三菱ケミカルHDの4次元経営
・三菱ケミカルホールディングス(HD)はKAITEKI(カイテキ)価値を追求している。世界の競合であるバスフ(BASF)はケミカル、デュポンはサイエンス、サノフィは個別化ヘルスケアを、それぞれテーマに揚げている。小林社長は、企業は資本効率を求めるだけでは不十分であるとして、新しい経営ビジョンを創り、そのビジネスモデルの確立に向けて邁進している。
・三菱ケミカルHDはグループ会社が統合し、7年前に今の形ができた。売上高3.2兆円、従業員5.4万人(うち海外に1.3万人)、2015年には海外売上比率を45%(現在37%)に上げようとしている。
・事業の盛衰サイクルは、(1)イノベーション、(2)イノベーション&差別化、(3)差別化、(4)再編、という流れで捉えられる。まず、何らかのイノベーション(技術革新)がなければ、事業は始まらない。次に、そのイノベーションを事業として差別化していく。その差別化が定着すれば収益基盤は確固たるものになる。それが持続するには、イノベーションの連鎖が求められる。もし差別化が通じなくなれば、事業の再編を余儀なくされる。
・その意味で、小林社長は、事業のイノベーションと差別化に力を入れている。その話を世界経営者会議(2012年10月)で聴いた。経営環境を見ると、グローバリゼーションとサステナビリティは不可避である。むしろ、積極的に対応していく必要があり、打つ手はイノベーションと差別化、そして空洞化対策であると強調した。

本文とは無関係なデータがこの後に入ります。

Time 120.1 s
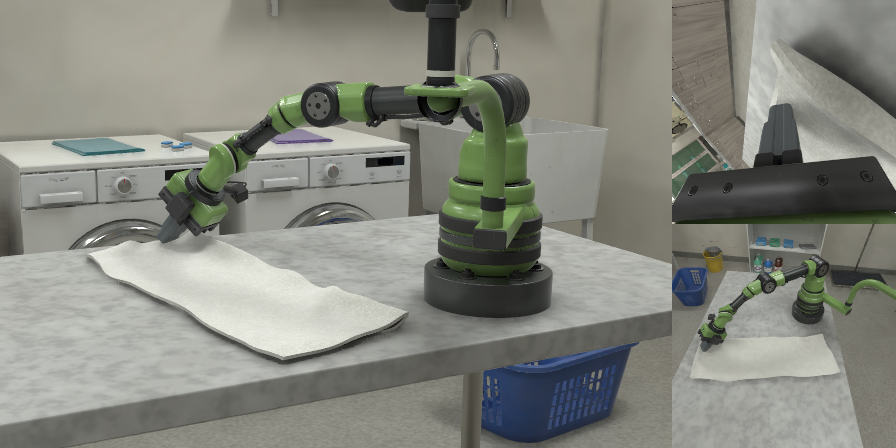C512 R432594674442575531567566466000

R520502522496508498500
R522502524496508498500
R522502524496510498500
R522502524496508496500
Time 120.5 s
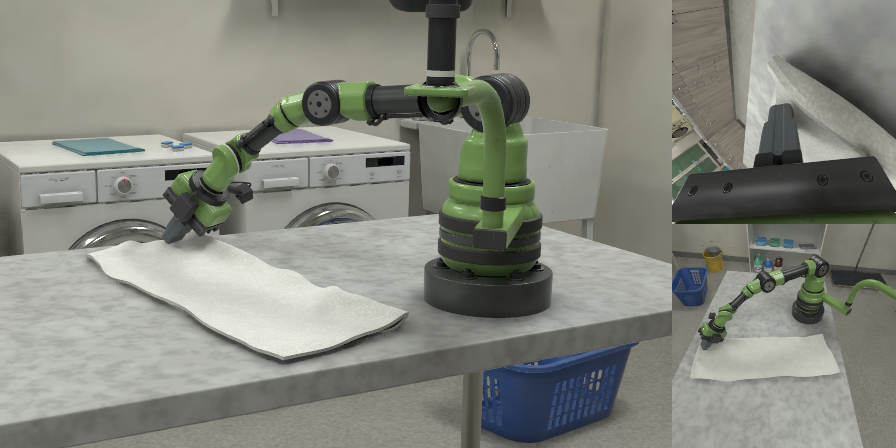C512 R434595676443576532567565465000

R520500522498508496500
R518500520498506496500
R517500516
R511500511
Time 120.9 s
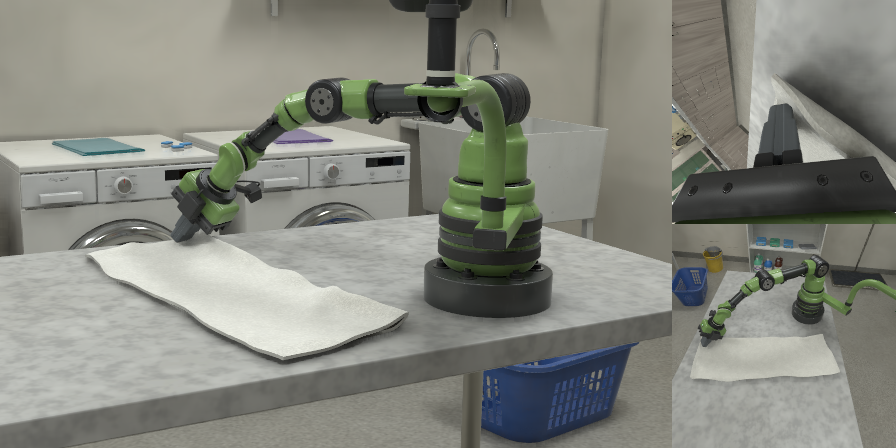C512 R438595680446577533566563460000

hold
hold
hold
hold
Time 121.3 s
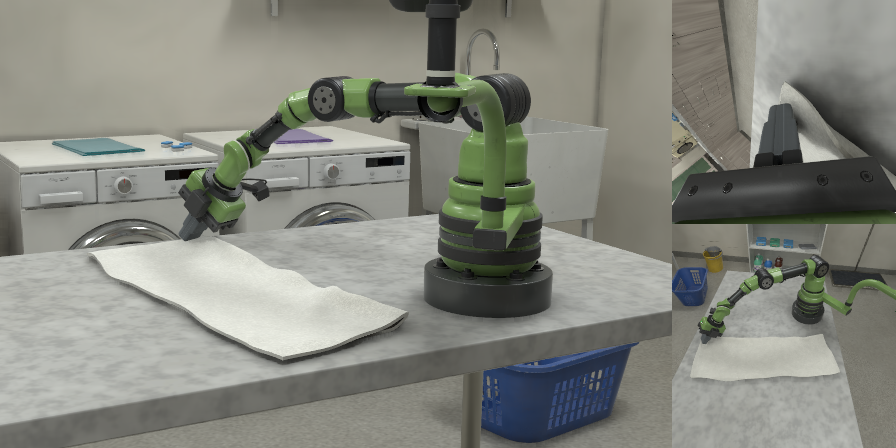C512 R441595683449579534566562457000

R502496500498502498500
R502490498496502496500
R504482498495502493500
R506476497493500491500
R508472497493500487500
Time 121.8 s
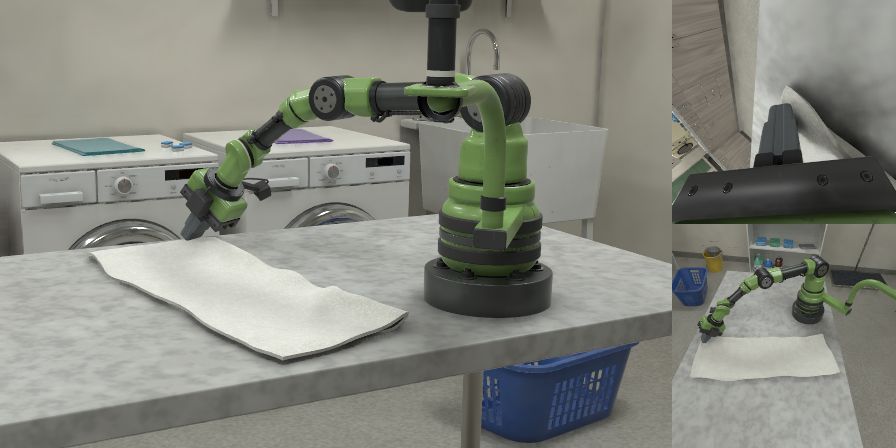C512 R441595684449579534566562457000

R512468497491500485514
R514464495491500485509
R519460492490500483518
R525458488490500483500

・グローバリゼーションでいえば、韓国とのコスト差は開いている。日本の人件費は韓国の3割高、電力費は3倍などコスト面では日本の方が厳しい。強い製品はグローバルで勝負し弱い物はやめる、ニッチなものは差別化でサバイバルを図る、という決断と実行が必要であると小林社長はいう。実際、例えばリチウムイオン電池の材料のうち、4つの部材で当社は独自の強みを有しているが、急速に追い上げられており、次の手を打っている。
・サステナビリティについて、これまで化石燃料である石油は100年くらいしかもたないと考えていたが、シェールガスの実用化で200~300年は使えるようになる。しかし、CO2の削減は課題であり、グリーンエネルギーは本来的なテーマであると強調する。
・これに対して、企業としてのソリューションはどのように見出していくか。ものづくりのモジュール化が進む中で、なかなか差別化が難しくなりつつある。かつて、スマイルカーブが注目され、部材とマーケティングで稼ぐと言われたが、それだけでは通用しない面も出ている。イノベーションのスピードアップが必須なので、他の機関とコラボするオープンイノベーション、他の組織と分業するOSB(Open Shared Business )を追求する考えだ。
・当社では年商が100億円を超えると、創造事業から成長事業へシフトさせる。現在、創造事業を6つほど定義し、成長事業へ育てようとしている。環境関連、ヘルスケア、新素材の分野でイノベーションのスピードアップを狙っている。グループ会社の縦の系列だけではなく、横のシナジー追求を図るために、マネジメントの旗振り役として2012年4月からミッション・コーディネーターを任命している。
・マネジメントの軸としては、(1)MOE(マネジメント・オブ・エコノミー)、(2)MOT(マネジメント・オブ・テクノロジー)、(3)MOS(マネジメント・オブ・サステナビリティ)、そして(4)Time(時間)の4つを据えている。収益、技術、持続性、スピードの4次元で「カイテキ」を追求していく。
・当社の企業価値創造はこのKAITEKIにある。しかも、これを計量化している。抽象的なお題目や定性的な目標としてではなく、定量化を図っているところがすごい。WICIのシンポジウム(2012年10月)で、三菱ケミカルHDの和賀経営戦略室長は、各軸に対して、インデックスを作り、80項目でそれを実践していると話した。2010年は140点(コンフォート34点、ヘルスケア77点、サステナビリティ29点)、2011年は177点(同51点、同86点、同40点)であった。2015年には300点の達成を目指している。
・カイテキという新しいコンセプトを軸に、独自のマネジメントスタイル、ビジネスモデルのイノベーションを目指す三菱ケミカルHDの小林社長に今後とも注目したい。